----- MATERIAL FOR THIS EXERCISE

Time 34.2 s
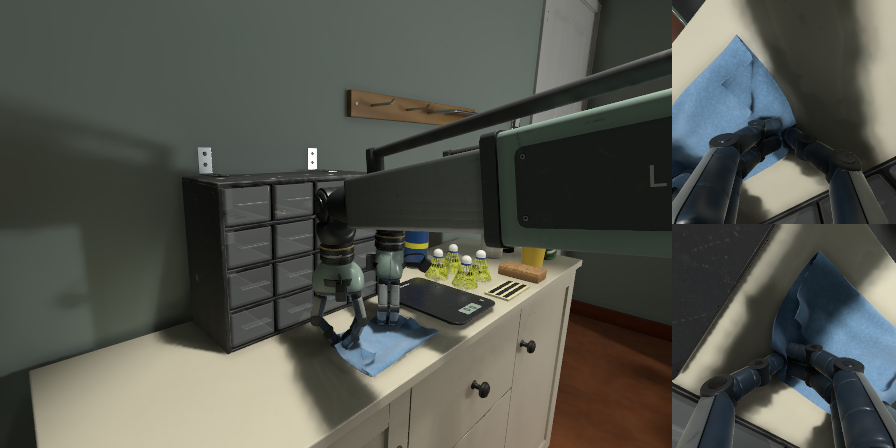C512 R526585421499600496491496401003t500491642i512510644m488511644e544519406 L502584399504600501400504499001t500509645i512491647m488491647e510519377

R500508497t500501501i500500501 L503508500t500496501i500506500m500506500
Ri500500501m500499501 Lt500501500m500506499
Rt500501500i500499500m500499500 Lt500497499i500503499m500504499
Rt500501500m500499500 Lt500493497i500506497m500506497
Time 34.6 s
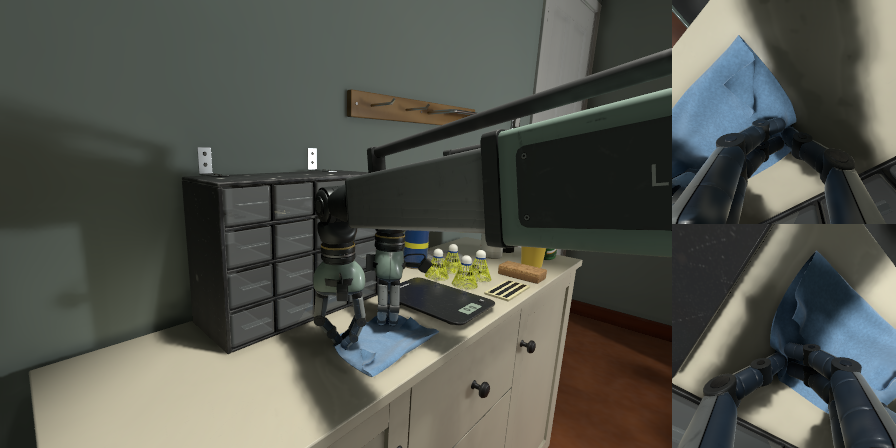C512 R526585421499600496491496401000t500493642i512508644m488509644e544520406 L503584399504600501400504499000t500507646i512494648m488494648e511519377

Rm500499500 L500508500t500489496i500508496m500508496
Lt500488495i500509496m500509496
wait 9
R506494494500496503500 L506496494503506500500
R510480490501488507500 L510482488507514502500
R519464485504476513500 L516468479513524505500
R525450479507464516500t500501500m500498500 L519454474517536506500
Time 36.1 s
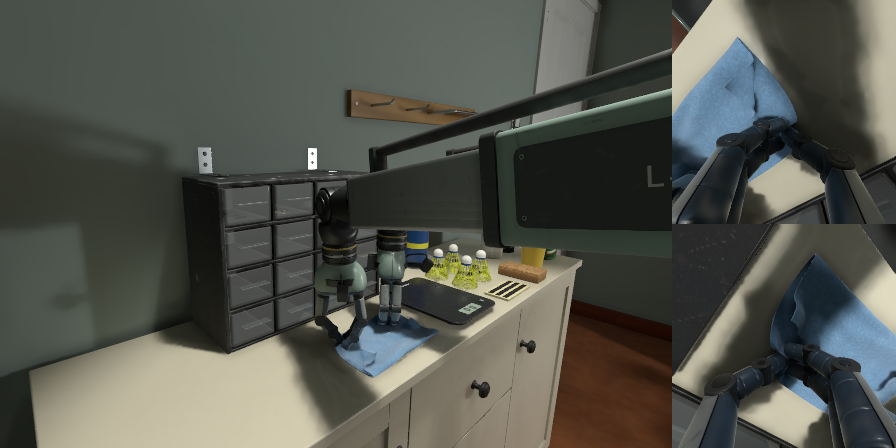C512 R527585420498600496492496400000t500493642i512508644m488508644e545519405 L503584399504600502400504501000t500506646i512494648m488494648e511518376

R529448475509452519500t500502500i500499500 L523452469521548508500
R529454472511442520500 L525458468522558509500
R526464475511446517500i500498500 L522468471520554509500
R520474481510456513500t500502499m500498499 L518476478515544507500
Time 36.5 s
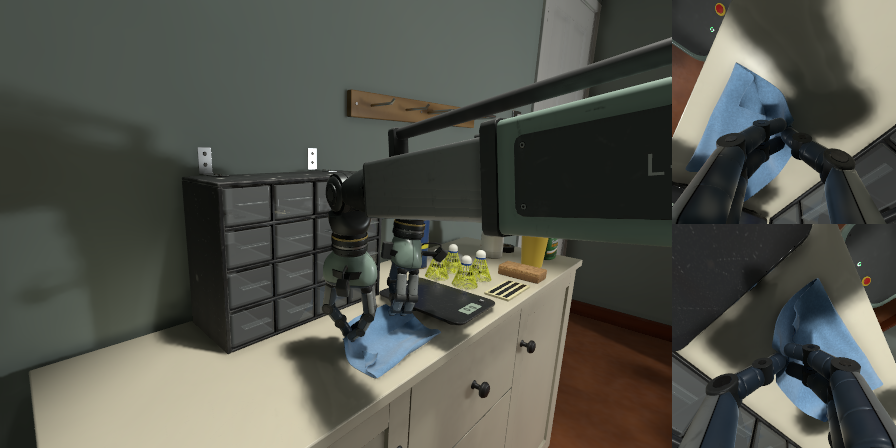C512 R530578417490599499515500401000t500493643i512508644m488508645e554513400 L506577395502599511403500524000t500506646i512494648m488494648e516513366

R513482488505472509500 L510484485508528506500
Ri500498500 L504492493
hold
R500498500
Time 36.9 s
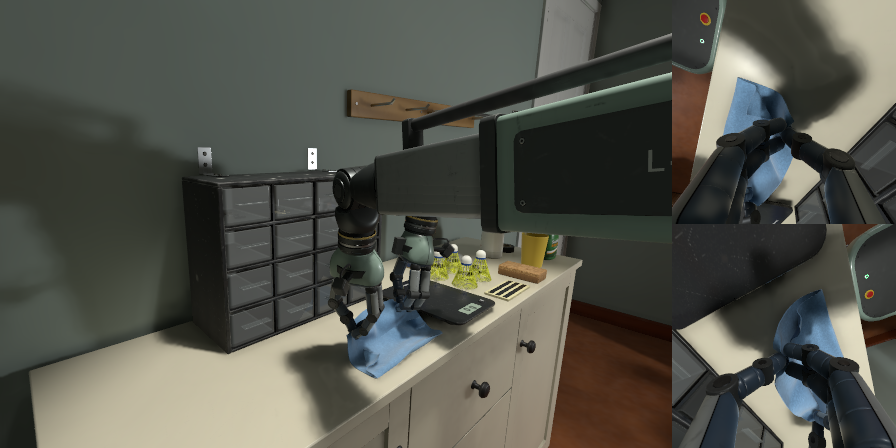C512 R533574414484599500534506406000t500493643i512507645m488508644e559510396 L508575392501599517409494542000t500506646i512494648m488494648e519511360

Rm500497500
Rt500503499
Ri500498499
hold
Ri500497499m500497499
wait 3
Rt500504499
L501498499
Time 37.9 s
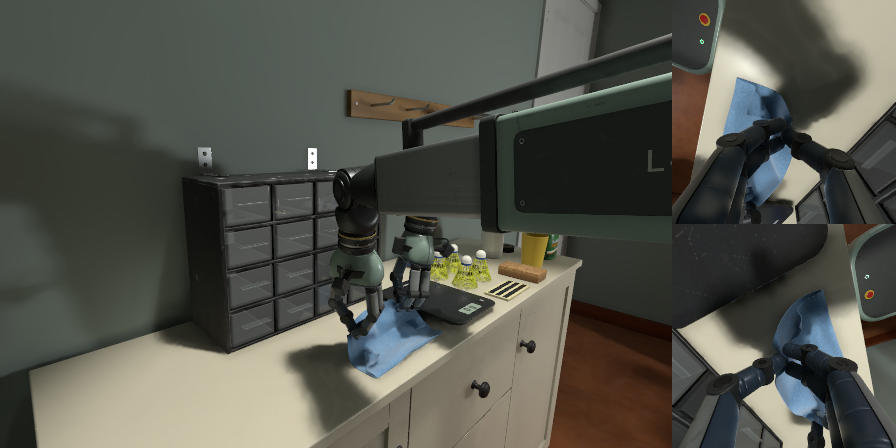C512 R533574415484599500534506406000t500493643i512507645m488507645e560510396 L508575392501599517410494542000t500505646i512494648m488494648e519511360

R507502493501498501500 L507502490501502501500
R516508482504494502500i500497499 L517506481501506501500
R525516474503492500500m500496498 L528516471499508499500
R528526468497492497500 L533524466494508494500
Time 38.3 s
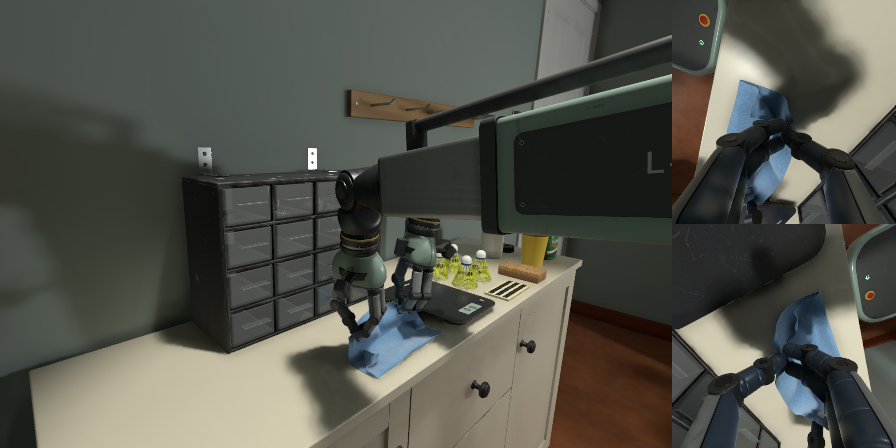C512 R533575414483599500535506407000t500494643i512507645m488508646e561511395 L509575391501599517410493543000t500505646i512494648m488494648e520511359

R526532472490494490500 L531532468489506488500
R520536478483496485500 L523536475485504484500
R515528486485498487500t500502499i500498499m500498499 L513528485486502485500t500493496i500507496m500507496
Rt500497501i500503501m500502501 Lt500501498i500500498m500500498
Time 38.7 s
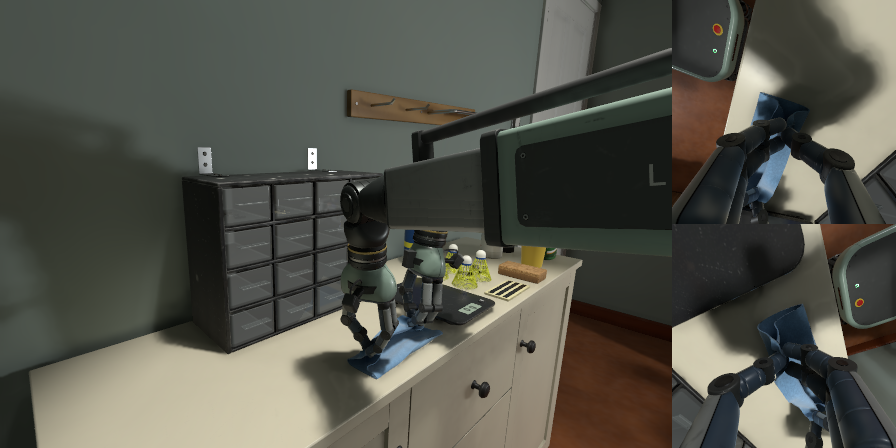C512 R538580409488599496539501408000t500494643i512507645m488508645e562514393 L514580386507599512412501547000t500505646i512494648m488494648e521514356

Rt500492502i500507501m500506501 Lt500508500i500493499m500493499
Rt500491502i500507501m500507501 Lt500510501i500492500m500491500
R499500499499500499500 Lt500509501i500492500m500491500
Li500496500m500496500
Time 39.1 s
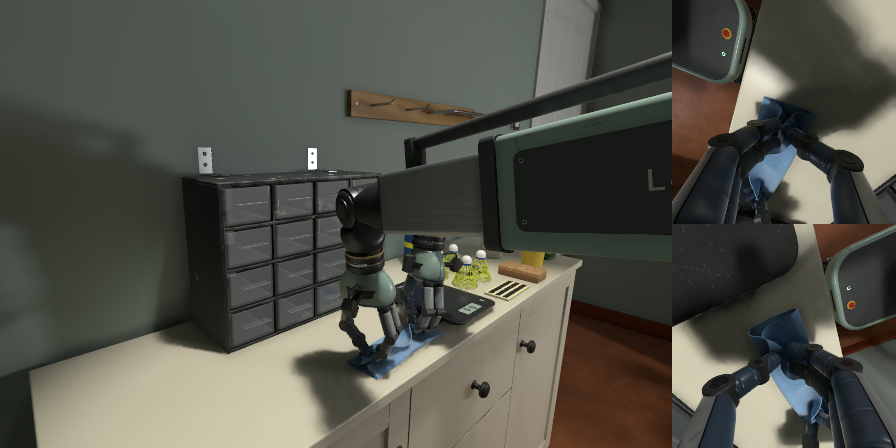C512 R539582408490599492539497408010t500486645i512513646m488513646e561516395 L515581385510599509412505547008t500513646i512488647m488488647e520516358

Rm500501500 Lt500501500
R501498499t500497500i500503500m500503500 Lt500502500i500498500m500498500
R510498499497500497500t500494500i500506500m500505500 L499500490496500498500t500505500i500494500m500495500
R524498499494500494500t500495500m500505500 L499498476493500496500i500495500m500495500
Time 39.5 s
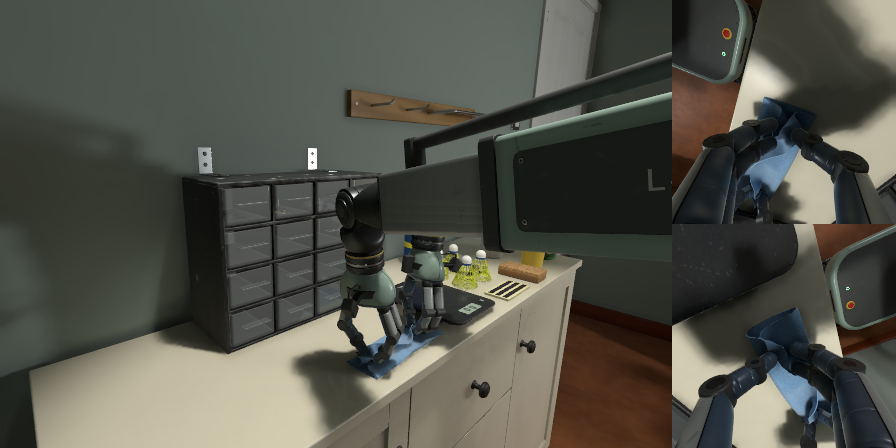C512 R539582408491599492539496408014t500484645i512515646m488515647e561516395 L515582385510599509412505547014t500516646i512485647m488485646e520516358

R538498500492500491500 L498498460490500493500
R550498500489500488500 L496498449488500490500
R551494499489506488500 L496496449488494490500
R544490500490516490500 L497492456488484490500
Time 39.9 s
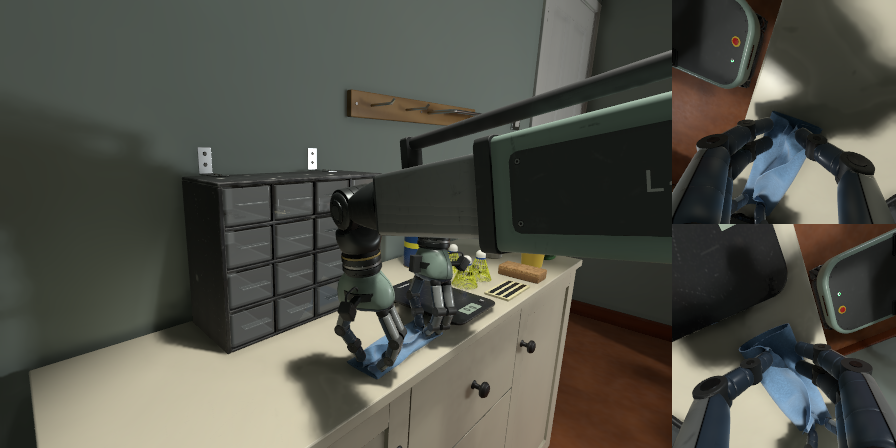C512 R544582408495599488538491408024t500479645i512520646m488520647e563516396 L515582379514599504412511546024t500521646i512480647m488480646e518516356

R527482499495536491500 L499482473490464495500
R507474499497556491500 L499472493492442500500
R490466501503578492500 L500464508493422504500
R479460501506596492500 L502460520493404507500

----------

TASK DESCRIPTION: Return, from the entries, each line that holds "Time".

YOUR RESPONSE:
Time 34.2 s
Time 34.6 s
Time 36.1 s
Time 36.5 s
Time 36.9 s
Time 37.9 s
Time 38.3 s
Time 38.7 s
Time 39.1 s
Time 39.5 s
Time 39.9 s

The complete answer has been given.